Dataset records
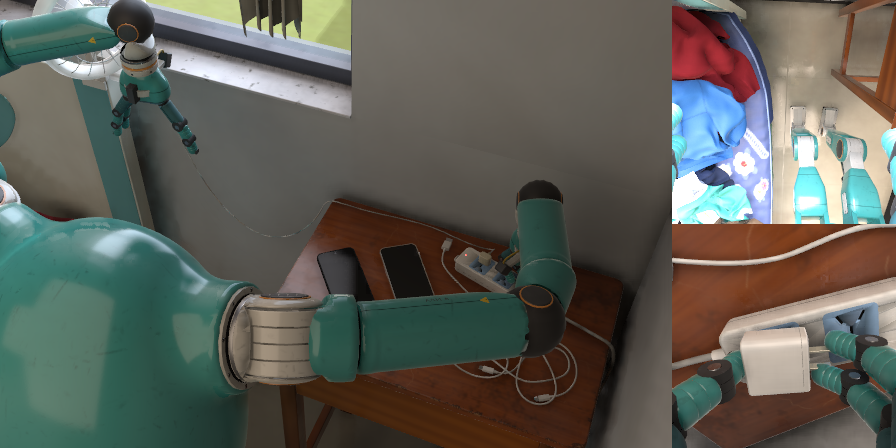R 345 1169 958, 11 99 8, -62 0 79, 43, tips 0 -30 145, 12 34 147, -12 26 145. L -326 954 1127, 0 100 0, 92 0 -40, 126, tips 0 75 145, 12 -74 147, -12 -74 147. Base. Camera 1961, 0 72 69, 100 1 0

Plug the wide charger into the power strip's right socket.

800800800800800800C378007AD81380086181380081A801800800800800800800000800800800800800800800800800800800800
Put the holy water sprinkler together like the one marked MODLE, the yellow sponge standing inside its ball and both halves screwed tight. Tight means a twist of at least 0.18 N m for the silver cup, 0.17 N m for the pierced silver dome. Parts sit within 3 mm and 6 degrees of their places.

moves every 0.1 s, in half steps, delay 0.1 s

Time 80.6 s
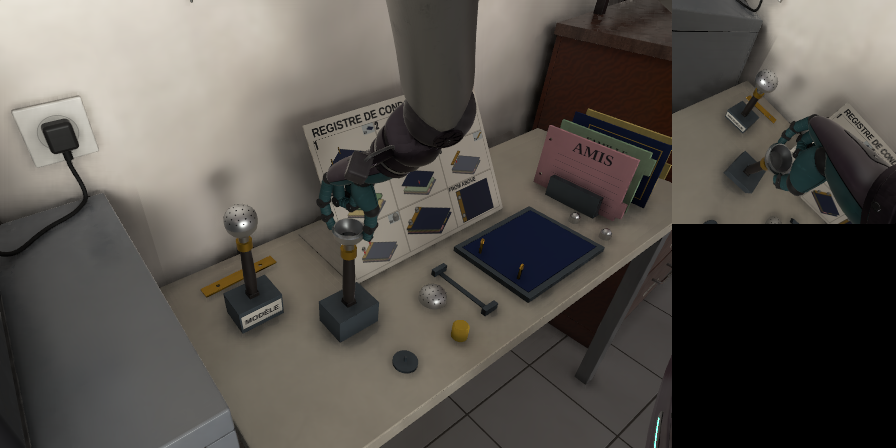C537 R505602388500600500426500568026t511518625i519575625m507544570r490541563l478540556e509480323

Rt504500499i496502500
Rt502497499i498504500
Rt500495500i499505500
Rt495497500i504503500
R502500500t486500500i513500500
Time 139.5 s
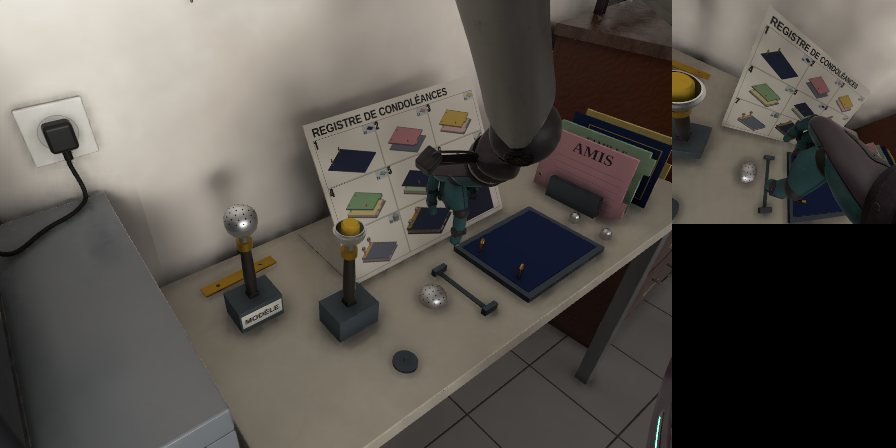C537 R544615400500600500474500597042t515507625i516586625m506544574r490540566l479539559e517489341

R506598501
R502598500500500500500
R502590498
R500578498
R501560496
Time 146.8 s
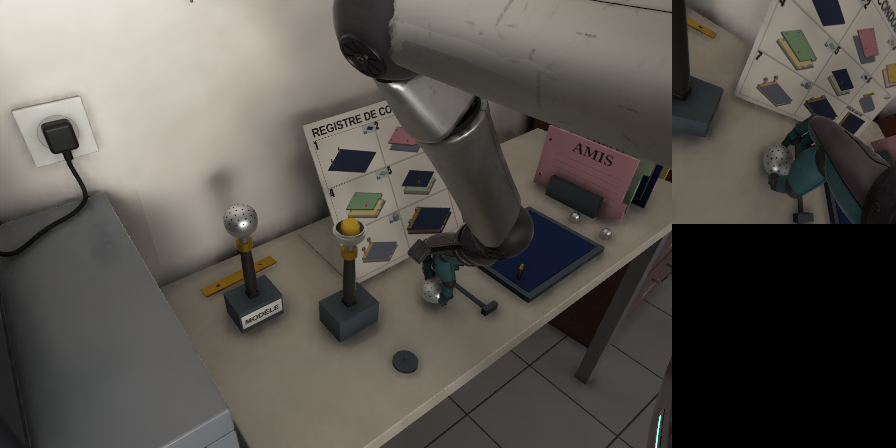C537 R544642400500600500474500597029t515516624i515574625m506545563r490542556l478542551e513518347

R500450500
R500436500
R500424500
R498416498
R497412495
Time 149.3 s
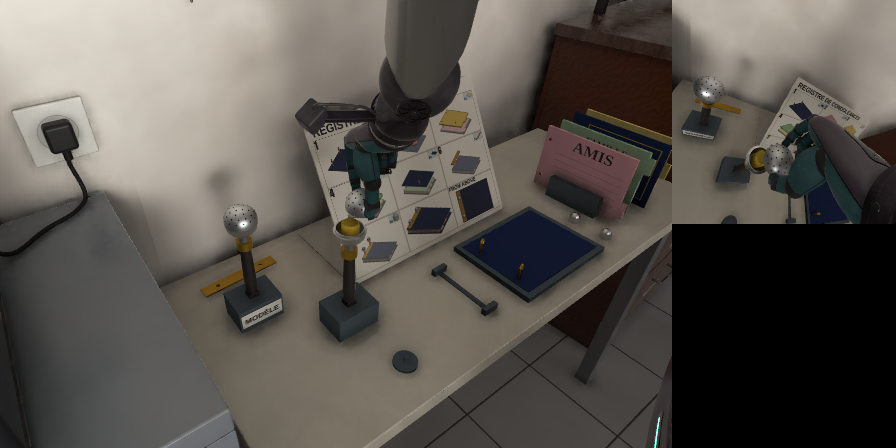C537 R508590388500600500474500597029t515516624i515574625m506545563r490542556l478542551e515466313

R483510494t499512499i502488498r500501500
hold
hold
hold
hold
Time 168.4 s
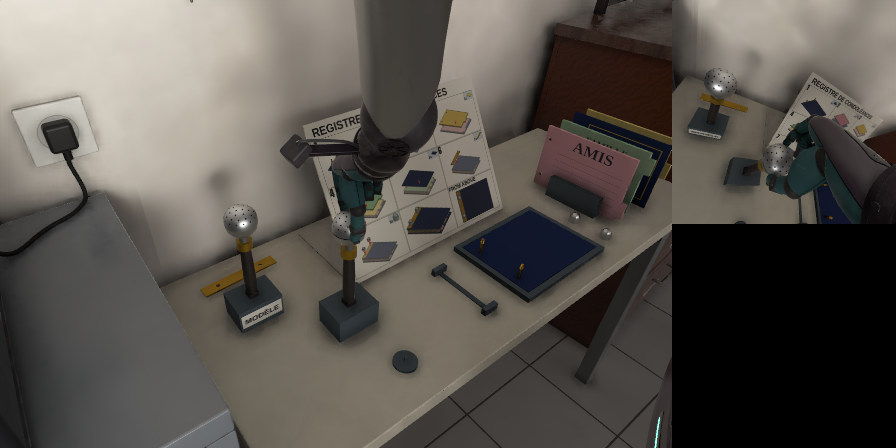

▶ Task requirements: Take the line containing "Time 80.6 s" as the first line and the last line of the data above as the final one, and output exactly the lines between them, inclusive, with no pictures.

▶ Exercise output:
Time 80.6 s
C537 R505602388500600500426500568026t511518625i519575625m507544570r490541563l478540556e509480323

Rt504500499i496502500
Rt502497499i498504500
Rt500495500i499505500
Rt495497500i504503500
R502500500t486500500i513500500
Time 139.5 s
C537 R544615400500600500474500597042t515507625i516586625m506544574r490540566l479539559e517489341

R506598501
R502598500500500500500
R502590498
R500578498
R501560496
Time 146.8 s
C537 R544642400500600500474500597029t515516624i515574625m506545563r490542556l478542551e513518347

R500450500
R500436500
R500424500
R498416498
R497412495
Time 149.3 s
C537 R508590388500600500474500597029t515516624i515574625m506545563r490542556l478542551e515466313

R483510494t499512499i502488498r500501500
hold
hold
hold
hold
Time 168.4 s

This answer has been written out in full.